Four Seasons is a solitaire card game which is played with a deck of playing cards. It is given the more appropriate alternate names of Corner Card and Vanishing Cross because of where the foundations are placed and the arrangement of the tableau respectively. First, five cards are dealt in form of a cross: three cards are placed in a row, then two cards are each placed above and below the middle of the three cards. A sixth card is dealt in the upper left corner of the cross. This card will be the base for the first of four foundations. The three cards of the same rank are placed in the other three corners of the cross to become the foundations themselves. The foundations are built up in suit and building is round-the-corner, i.e. aces are placed above kings, except when aces are the foundation bases. Cards in the cross are built down regardless of suit and any space in the cross is filled with any available card, whether it is the top card of a pile within the cross, the top card of the wastepile, or a card from the stock. Like the foundations, building in the cross is round-the-corner, i.e. kings are placed over aces, unless aces are the foundations. Only one card can be moved at a time. Whenever the gamegoes on a standstill, the stock is dealt one card at a time into the wastepile, the top card of which is available for play on the cross or on the foundations. There is no redeal. The gameends if a standstill occurs after the stock has run out. The game is won when all cards end up in the foundations.
Variations
Below are the variations of Four Seasons:
In Czarina, any space in the cross is immediately filled only from the stock.
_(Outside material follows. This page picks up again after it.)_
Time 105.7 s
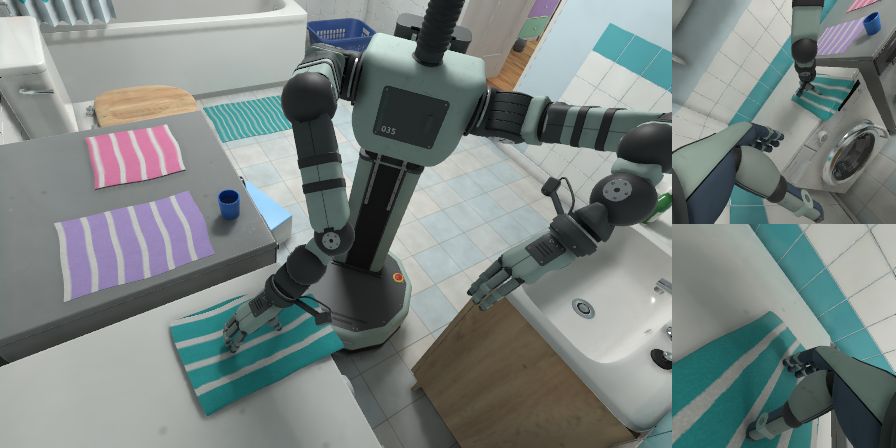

In Corners, the cross is in fact a reserve, not a tableau, and each space is a cell, which should have room for only one card. Empty cells in this game are filled immediately from the stock.
Simplicity is played like Four Seasons. The only exception is that the tableau contains twelve cards dealt into two rows of six. The thirteenth card dealt becomes the base of the first formation. Also, building in the tableau is down by alternating colors.